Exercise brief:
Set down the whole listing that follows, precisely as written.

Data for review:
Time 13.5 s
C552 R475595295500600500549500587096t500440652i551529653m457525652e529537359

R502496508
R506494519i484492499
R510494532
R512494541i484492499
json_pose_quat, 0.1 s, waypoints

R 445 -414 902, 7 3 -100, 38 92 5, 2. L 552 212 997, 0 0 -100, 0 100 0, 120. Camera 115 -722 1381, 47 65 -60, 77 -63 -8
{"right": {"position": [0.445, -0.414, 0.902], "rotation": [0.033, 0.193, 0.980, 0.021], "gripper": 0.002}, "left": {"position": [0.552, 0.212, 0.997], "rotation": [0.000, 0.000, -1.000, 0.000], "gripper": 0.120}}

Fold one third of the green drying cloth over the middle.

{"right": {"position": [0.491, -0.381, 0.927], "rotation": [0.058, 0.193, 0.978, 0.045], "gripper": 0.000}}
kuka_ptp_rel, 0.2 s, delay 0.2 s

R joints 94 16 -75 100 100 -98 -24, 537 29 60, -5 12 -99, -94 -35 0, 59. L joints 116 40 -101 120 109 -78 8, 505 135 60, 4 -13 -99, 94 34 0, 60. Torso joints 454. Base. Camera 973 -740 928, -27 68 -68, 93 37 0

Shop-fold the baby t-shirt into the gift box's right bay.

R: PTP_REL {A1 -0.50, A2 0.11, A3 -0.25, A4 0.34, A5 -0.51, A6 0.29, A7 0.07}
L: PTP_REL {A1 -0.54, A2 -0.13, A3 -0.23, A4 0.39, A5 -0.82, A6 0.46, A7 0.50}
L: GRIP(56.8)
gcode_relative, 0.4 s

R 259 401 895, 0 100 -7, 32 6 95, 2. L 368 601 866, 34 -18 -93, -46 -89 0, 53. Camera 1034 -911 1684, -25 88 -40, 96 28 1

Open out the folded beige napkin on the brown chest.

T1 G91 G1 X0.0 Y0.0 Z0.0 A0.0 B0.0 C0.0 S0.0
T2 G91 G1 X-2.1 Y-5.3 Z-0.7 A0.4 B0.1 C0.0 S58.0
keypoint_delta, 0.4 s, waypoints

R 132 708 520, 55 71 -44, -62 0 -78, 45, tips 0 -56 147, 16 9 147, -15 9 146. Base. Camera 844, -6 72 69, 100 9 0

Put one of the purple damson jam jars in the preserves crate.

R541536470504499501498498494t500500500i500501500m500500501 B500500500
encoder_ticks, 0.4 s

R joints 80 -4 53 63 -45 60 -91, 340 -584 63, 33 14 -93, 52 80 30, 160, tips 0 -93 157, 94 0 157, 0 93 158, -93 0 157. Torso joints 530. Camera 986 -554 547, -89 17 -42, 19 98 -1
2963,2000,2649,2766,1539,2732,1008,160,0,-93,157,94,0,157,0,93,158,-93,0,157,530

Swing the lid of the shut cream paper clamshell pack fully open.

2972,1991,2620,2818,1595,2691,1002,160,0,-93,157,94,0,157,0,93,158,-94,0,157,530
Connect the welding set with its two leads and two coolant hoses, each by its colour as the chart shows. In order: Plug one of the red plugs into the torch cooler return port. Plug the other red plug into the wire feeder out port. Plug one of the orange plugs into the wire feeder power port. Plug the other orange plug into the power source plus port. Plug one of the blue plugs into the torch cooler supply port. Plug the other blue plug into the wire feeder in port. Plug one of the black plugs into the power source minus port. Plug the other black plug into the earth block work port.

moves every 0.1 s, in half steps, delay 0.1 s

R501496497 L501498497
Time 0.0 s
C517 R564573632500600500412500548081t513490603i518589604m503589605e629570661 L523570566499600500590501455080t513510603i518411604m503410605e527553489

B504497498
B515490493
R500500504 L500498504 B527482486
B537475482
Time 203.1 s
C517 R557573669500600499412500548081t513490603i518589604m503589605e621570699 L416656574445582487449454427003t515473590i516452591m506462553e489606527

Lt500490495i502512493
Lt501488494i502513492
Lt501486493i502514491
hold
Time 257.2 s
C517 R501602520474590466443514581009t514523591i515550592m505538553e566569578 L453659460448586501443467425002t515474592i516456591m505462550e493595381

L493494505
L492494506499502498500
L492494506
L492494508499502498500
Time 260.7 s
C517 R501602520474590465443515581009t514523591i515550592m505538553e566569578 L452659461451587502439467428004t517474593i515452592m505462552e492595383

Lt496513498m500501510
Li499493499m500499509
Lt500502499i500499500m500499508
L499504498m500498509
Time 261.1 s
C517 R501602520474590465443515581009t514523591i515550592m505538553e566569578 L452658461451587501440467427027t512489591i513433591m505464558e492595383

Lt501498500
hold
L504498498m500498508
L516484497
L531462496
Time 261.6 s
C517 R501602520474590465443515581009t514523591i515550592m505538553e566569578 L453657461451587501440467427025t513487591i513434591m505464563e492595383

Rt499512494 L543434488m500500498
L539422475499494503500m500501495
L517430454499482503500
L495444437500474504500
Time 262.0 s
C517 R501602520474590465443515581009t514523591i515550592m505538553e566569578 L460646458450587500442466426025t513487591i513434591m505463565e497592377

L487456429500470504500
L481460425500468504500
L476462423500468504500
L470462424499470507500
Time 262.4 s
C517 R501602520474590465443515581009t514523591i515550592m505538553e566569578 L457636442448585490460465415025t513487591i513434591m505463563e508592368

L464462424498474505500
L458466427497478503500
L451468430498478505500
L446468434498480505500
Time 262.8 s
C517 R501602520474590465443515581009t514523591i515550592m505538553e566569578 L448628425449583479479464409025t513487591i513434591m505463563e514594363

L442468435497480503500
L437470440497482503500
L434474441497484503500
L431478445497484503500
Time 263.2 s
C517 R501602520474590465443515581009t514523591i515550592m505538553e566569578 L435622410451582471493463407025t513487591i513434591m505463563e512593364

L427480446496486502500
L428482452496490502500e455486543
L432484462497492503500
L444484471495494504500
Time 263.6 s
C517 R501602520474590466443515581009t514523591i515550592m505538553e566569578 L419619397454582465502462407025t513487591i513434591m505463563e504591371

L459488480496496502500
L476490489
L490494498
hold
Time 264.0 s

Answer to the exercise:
Time 13.5 s
C552 R475595295500600500549500587096t500440652i551529653m457525652e529537359

R502496508
R506494519i484492499
R510494532
R512494541i484492499
json_pose_quat, 0.1 s, waypoints

R 445 -414 902, 7 3 -100, 38 92 5, 2. L 552 212 997, 0 0 -100, 0 100 0, 120. Camera 115 -722 1381, 47 65 -60, 77 -63 -8
{"right": {"position": [0.445, -0.414, 0.902], "rotation": [0.033, 0.193, 0.980, 0.021], "gripper": 0.002}, "left": {"position": [0.552, 0.212, 0.997], "rotation": [0.000, 0.000, -1.000, 0.000], "gripper": 0.120}}

Fold one third of the green drying cloth over the middle.

{"right": {"position": [0.491, -0.381, 0.927], "rotation": [0.058, 0.193, 0.978, 0.045], "gripper": 0.000}}
kuka_ptp_rel, 0.2 s, delay 0.2 s

R joints 94 16 -75 100 100 -98 -24, 537 29 60, -5 12 -99, -94 -35 0, 59. L joints 116 40 -101 120 109 -78 8, 505 135 60, 4 -13 -99, 94 34 0, 60. Torso joints 454. Base. Camera 973 -740 928, -27 68 -68, 93 37 0

Shop-fold the baby t-shirt into the gift box's right bay.

R: PTP_REL {A1 -0.50, A2 0.11, A3 -0.25, A4 0.34, A5 -0.51, A6 0.29, A7 0.07}
L: PTP_REL {A1 -0.54, A2 -0.13, A3 -0.23, A4 0.39, A5 -0.82, A6 0.46, A7 0.50}
L: GRIP(56.8)
gcode_relative, 0.4 s

R 259 401 895, 0 100 -7, 32 6 95, 2. L 368 601 866, 34 -18 -93, -46 -89 0, 53. Camera 1034 -911 1684, -25 88 -40, 96 28 1

Open out the folded beige napkin on the brown chest.

T1 G91 G1 X0.0 Y0.0 Z0.0 A0.0 B0.0 C0.0 S0.0
T2 G91 G1 X-2.1 Y-5.3 Z-0.7 A0.4 B0.1 C0.0 S58.0
keypoint_delta, 0.4 s, waypoints

R 132 708 520, 55 71 -44, -62 0 -78, 45, tips 0 -56 147, 16 9 147, -15 9 146. Base. Camera 844, -6 72 69, 100 9 0

Put one of the purple damson jam jars in the preserves crate.

R541536470504499501498498494t500500500i500501500m500500501 B500500500
encoder_ticks, 0.4 s

R joints 80 -4 53 63 -45 60 -91, 340 -584 63, 33 14 -93, 52 80 30, 160, tips 0 -93 157, 94 0 157, 0 93 158, -93 0 157. Torso joints 530. Camera 986 -554 547, -89 17 -42, 19 98 -1
2963,2000,2649,2766,1539,2732,1008,160,0,-93,157,94,0,157,0,93,158,-93,0,157,530

Swing the lid of the shut cream paper clamshell pack fully open.

2972,1991,2620,2818,1595,2691,1002,160,0,-93,157,94,0,157,0,93,158,-94,0,157,530
Connect the welding set with its two leads and two coolant hoses, each by its colour as the chart shows. In order: Plug one of the red plugs into the torch cooler return port. Plug the other red plug into the wire feeder out port. Plug one of the orange plugs into the wire feeder power port. Plug the other orange plug into the power source plus port. Plug one of the blue plugs into the torch cooler supply port. Plug the other blue plug into the wire feeder in port. Plug one of the black plugs into the power source minus port. Plug the other black plug into the earth block work port.

moves every 0.1 s, in half steps, delay 0.1 s

R501496497 L501498497
Time 0.0 s
C517 R564573632500600500412500548081t513490603i518589604m503589605e629570661 L523570566499600500590501455080t513510603i518411604m503410605e527553489

B504497498
B515490493
R500500504 L500498504 B527482486
B537475482
Time 203.1 s
C517 R557573669500600499412500548081t513490603i518589604m503589605e621570699 L416656574445582487449454427003t515473590i516452591m506462553e489606527

Lt500490495i502512493
Lt501488494i502513492
Lt501486493i502514491
hold
Time 257.2 s
C517 R501602520474590466443514581009t514523591i515550592m505538553e566569578 L453659460448586501443467425002t515474592i516456591m505462550e493595381

L493494505
L492494506499502498500
L492494506
L492494508499502498500
Time 260.7 s
C517 R501602520474590465443515581009t514523591i515550592m505538553e566569578 L452659461451587502439467428004t517474593i515452592m505462552e492595383

Lt496513498m500501510
Li499493499m500499509
Lt500502499i500499500m500499508
L499504498m500498509
Time 261.1 s
C517 R501602520474590465443515581009t514523591i515550592m505538553e566569578 L452658461451587501440467427027t512489591i513433591m505464558e492595383

Lt501498500
hold
L504498498m500498508
L516484497
L531462496
Time 261.6 s
C517 R501602520474590465443515581009t514523591i515550592m505538553e566569578 L453657461451587501440467427025t513487591i513434591m505464563e492595383

Rt499512494 L543434488m500500498
L539422475499494503500m500501495
L517430454499482503500
L495444437500474504500
Time 262.0 s
C517 R501602520474590465443515581009t514523591i515550592m505538553e566569578 L460646458450587500442466426025t513487591i513434591m505463565e497592377

L487456429500470504500
L481460425500468504500
L476462423500468504500
L470462424499470507500
Time 262.4 s
C517 R501602520474590465443515581009t514523591i515550592m505538553e566569578 L457636442448585490460465415025t513487591i513434591m505463563e508592368

L464462424498474505500
L458466427497478503500
L451468430498478505500
L446468434498480505500
Time 262.8 s
C517 R501602520474590465443515581009t514523591i515550592m505538553e566569578 L448628425449583479479464409025t513487591i513434591m505463563e514594363

L442468435497480503500
L437470440497482503500
L434474441497484503500
L431478445497484503500
Time 263.2 s
C517 R501602520474590465443515581009t514523591i515550592m505538553e566569578 L435622410451582471493463407025t513487591i513434591m505463563e512593364

L427480446496486502500
L428482452496490502500e455486543
L432484462497492503500
L444484471495494504500
Time 263.6 s
C517 R501602520474590466443515581009t514523591i515550592m505538553e566569578 L419619397454582465502462407025t513487591i513434591m505463563e504591371

L459488480496496502500
L476490489
L490494498
hold
Time 264.0 s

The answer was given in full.